Guardiola wbija szpilkę w Manchester United. „Byłbym wówczas na Malediwach”

Pep Guardiola

Nadal nie wiemy, czy Pep Guardiola ma zamiar pozostać trenerem Manchesteru City na kolejny sezon. Jeśli jednak Hiszpan postanowi odejść, kibice „Obywateli” nie powinni się martwić, ponieważ po jego ostatnich słowach o rywalu zza miedzy, raczej ten kierunek jego przyszłej pracy należy w 100% wykluczyć.

Jak to zwykle bywa przed derbami Manchesteru, trenerzy obu drużyn postanowili nico podgrzać atmosferę. Mimo że to tylko starcie w EFL Cup, każde takie spotkanie derbowe wzbudza emocje. Przeniosło się to także na menedżerów. Potężne działo w swoich rywali wycelował Guardiola, który stwierdził, że nigdy nie przejmie posady szkoleniowca na Old Trafford.

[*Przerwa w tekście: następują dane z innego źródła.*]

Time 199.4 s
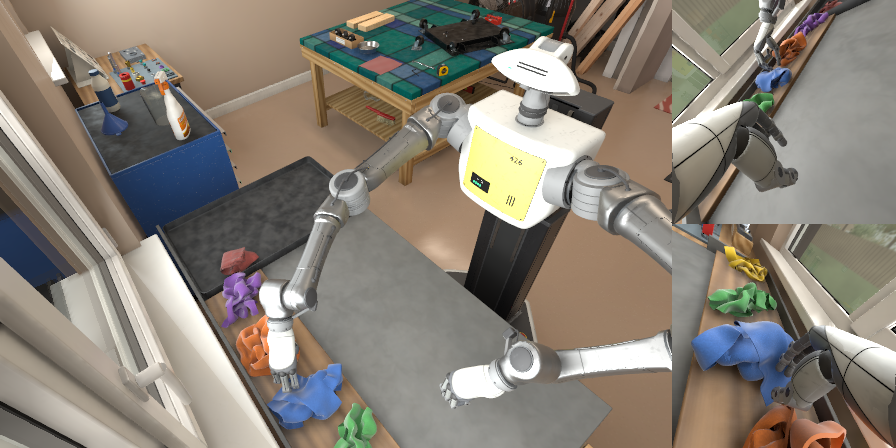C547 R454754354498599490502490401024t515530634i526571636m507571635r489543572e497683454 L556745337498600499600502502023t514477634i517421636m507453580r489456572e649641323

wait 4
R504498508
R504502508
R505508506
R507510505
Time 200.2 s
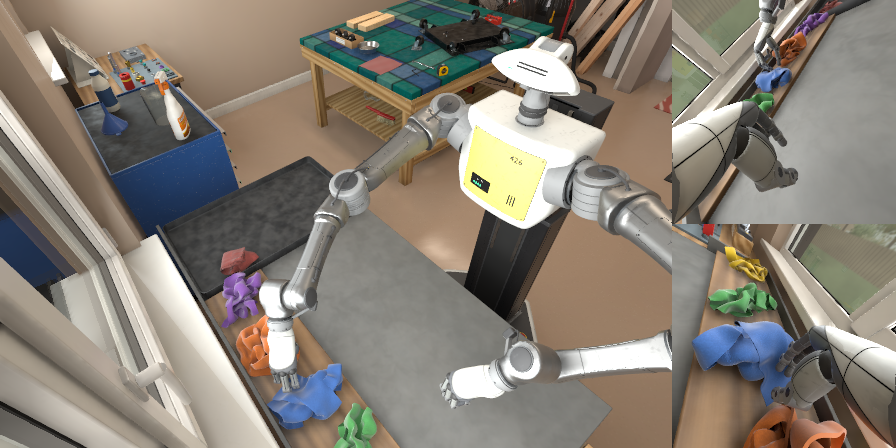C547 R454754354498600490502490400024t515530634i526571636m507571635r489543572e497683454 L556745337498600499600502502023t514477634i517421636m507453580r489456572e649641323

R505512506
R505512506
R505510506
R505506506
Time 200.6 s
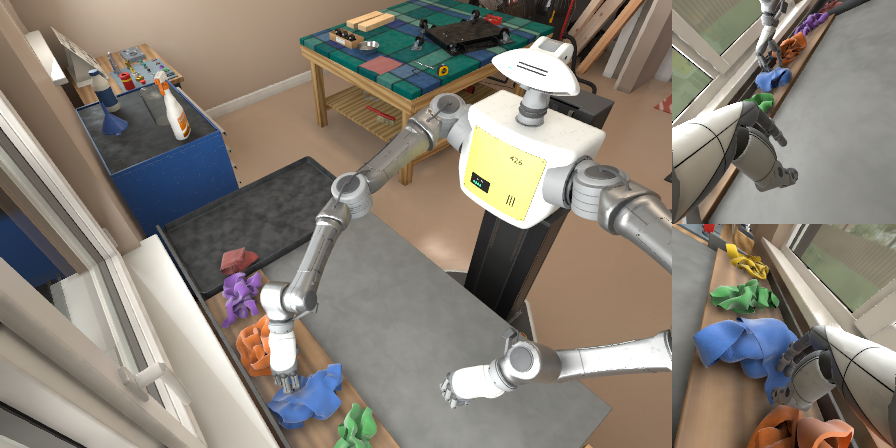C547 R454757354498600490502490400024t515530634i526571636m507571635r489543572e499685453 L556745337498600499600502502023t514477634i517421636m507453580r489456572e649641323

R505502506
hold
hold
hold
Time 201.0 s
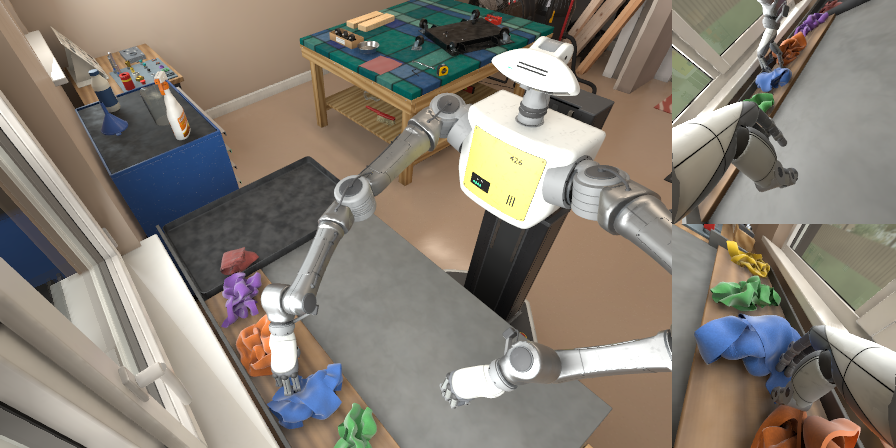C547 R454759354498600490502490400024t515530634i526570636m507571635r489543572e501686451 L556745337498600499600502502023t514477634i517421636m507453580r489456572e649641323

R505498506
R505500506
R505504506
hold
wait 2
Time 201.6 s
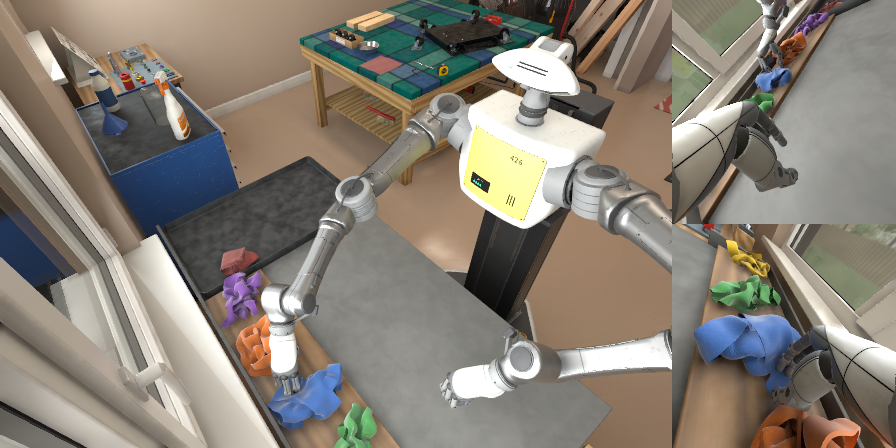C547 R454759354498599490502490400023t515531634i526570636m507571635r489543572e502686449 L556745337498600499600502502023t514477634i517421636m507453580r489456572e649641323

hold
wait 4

– Po przygodzie w City nigdy nie będę trenerem United. To samo tyczy się Realu Madryt. Jeśli po pracy w Manchesterze City nie otrzymam żadnych ofert, wolałbym już polecieć na Malediwy. Chociaż tam nie ma żadnych pól golfowych.

Takie słowa mają spore znaczenie zważywszy przede wszystkim na fakt, że w 2012 roku Hiszpan był bliski przejęcia posady po Sir Alexie Fergusonie. Wówczas doszło do ich spotkania, ale ostatecznie Szkot wybrał na swojego następcę Davida Moyesa, a Pep trafił do Bayernu.

Biorąc pod uwagę to, jak radziły sobie „Czerwone Diabły”, odkąd doszło do tej zmiany menedżera, władze Manchesteru United z pewnością żałują takiego ruchu. Podczas pracy w każdej klubie Guardiola potrafił odnosić sukcesy na krajowym podwórku, czego bardzo pragną fani z Old Trafford. Dwa mistrzostwa Anglii podczas czterech sezonów mówią same za siebie, podczas gdy fani United od 2013 roku tylko dwukrotnie cieszyli się z miejsca w TOP4.